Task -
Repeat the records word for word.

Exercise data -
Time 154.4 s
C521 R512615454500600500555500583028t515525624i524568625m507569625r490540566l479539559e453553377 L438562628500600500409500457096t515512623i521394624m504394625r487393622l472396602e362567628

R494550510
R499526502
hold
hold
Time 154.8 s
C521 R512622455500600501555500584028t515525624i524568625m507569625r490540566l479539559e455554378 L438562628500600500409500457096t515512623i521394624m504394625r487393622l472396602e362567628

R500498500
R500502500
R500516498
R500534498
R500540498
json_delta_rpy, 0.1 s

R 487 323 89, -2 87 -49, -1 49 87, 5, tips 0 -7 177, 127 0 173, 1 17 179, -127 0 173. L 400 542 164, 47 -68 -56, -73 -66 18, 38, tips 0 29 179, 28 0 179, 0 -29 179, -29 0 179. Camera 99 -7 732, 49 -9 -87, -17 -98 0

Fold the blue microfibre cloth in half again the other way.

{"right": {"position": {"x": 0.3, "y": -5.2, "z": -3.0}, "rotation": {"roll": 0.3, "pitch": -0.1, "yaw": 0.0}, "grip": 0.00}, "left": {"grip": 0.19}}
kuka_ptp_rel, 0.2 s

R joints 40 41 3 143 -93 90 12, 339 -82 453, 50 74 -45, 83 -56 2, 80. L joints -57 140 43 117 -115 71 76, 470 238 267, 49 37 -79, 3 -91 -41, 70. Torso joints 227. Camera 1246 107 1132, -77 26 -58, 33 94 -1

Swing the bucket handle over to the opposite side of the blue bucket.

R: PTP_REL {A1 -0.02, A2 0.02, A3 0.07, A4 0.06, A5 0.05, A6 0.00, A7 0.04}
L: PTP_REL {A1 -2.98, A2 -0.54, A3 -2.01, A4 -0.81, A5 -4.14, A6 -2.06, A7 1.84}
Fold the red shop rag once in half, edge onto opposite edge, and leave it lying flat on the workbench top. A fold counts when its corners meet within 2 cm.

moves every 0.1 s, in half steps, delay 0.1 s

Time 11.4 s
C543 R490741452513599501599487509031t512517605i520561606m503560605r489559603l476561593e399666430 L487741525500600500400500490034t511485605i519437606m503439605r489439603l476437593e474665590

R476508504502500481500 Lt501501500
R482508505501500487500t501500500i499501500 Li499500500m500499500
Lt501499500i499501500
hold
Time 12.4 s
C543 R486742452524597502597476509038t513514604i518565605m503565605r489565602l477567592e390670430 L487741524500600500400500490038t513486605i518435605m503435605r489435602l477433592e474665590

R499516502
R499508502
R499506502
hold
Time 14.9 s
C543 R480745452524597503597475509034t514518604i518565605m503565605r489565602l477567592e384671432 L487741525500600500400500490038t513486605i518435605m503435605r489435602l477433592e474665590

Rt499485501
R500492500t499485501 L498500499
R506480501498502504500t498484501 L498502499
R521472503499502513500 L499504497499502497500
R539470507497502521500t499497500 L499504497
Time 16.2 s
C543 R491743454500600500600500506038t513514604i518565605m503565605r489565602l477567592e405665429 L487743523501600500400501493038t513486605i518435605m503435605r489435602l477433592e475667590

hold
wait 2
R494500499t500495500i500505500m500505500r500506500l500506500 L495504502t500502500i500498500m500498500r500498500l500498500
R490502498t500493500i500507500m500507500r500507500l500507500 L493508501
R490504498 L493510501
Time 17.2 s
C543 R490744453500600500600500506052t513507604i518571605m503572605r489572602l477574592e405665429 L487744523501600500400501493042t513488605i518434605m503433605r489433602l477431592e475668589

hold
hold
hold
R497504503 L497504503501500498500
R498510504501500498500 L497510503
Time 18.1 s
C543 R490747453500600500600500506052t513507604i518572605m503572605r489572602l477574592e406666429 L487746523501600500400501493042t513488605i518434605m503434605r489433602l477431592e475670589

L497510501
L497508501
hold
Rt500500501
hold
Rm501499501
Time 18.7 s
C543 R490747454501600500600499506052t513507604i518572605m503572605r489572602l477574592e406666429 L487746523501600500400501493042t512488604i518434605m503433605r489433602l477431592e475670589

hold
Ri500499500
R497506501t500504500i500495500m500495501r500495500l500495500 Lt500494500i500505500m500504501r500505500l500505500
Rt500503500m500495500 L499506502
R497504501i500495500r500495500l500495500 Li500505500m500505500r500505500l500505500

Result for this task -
Time 154.4 s
C521 R512615454500600500555500583028t515525624i524568625m507569625r490540566l479539559e453553377 L438562628500600500409500457096t515512623i521394624m504394625r487393622l472396602e362567628

R494550510
R499526502
hold
hold
Time 154.8 s
C521 R512622455500600501555500584028t515525624i524568625m507569625r490540566l479539559e455554378 L438562628500600500409500457096t515512623i521394624m504394625r487393622l472396602e362567628

R500498500
R500502500
R500516498
R500534498
R500540498
json_delta_rpy, 0.1 s

R 487 323 89, -2 87 -49, -1 49 87, 5, tips 0 -7 177, 127 0 173, 1 17 179, -127 0 173. L 400 542 164, 47 -68 -56, -73 -66 18, 38, tips 0 29 179, 28 0 179, 0 -29 179, -29 0 179. Camera 99 -7 732, 49 -9 -87, -17 -98 0

Fold the blue microfibre cloth in half again the other way.

{"right": {"position": {"x": 0.3, "y": -5.2, "z": -3.0}, "rotation": {"roll": 0.3, "pitch": -0.1, "yaw": 0.0}, "grip": 0.00}, "left": {"grip": 0.19}}
kuka_ptp_rel, 0.2 s

R joints 40 41 3 143 -93 90 12, 339 -82 453, 50 74 -45, 83 -56 2, 80. L joints -57 140 43 117 -115 71 76, 470 238 267, 49 37 -79, 3 -91 -41, 70. Torso joints 227. Camera 1246 107 1132, -77 26 -58, 33 94 -1

Swing the bucket handle over to the opposite side of the blue bucket.

R: PTP_REL {A1 -0.02, A2 0.02, A3 0.07, A4 0.06, A5 0.05, A6 0.00, A7 0.04}
L: PTP_REL {A1 -2.98, A2 -0.54, A3 -2.01, A4 -0.81, A5 -4.14, A6 -2.06, A7 1.84}
Fold the red shop rag once in half, edge onto opposite edge, and leave it lying flat on the workbench top. A fold counts when its corners meet within 2 cm.

moves every 0.1 s, in half steps, delay 0.1 s

Time 11.4 s
C543 R490741452513599501599487509031t512517605i520561606m503560605r489559603l476561593e399666430 L487741525500600500400500490034t511485605i519437606m503439605r489439603l476437593e474665590

R476508504502500481500 Lt501501500
R482508505501500487500t501500500i499501500 Li499500500m500499500
Lt501499500i499501500
hold
Time 12.4 s
C543 R486742452524597502597476509038t513514604i518565605m503565605r489565602l477567592e390670430 L487741524500600500400500490038t513486605i518435605m503435605r489435602l477433592e474665590

R499516502
R499508502
R499506502
hold
Time 14.9 s
C543 R480745452524597503597475509034t514518604i518565605m503565605r489565602l477567592e384671432 L487741525500600500400500490038t513486605i518435605m503435605r489435602l477433592e474665590

Rt499485501
R500492500t499485501 L498500499
R506480501498502504500t498484501 L498502499
R521472503499502513500 L499504497499502497500
R539470507497502521500t499497500 L499504497
Time 16.2 s
C543 R491743454500600500600500506038t513514604i518565605m503565605r489565602l477567592e405665429 L487743523501600500400501493038t513486605i518435605m503435605r489435602l477433592e475667590

hold
wait 2
R494500499t500495500i500505500m500505500r500506500l500506500 L495504502t500502500i500498500m500498500r500498500l500498500
R490502498t500493500i500507500m500507500r500507500l500507500 L493508501
R490504498 L493510501
Time 17.2 s
C543 R490744453500600500600500506052t513507604i518571605m503572605r489572602l477574592e405665429 L487744523501600500400501493042t513488605i518434605m503433605r489433602l477431592e475668589

hold
hold
hold
R497504503 L497504503501500498500
R498510504501500498500 L497510503
Time 18.1 s
C543 R490747453500600500600500506052t513507604i518572605m503572605r489572602l477574592e406666429 L487746523501600500400501493042t513488605i518434605m503434605r489433602l477431592e475670589

L497510501
L497508501
hold
Rt500500501
hold
Rm501499501
Time 18.7 s
C543 R490747454501600500600499506052t513507604i518572605m503572605r489572602l477574592e406666429 L487746523501600500400501493042t512488604i518434605m503433605r489433602l477431592e475670589

hold
Ri500499500
R497506501t500504500i500495500m500495501r500495500l500495500 Lt500494500i500505500m500504501r500505500l500505500
Rt500503500m500495500 L499506502
R497504501i500495500r500495500l500495500 Li500505500m500505500r500505500l500505500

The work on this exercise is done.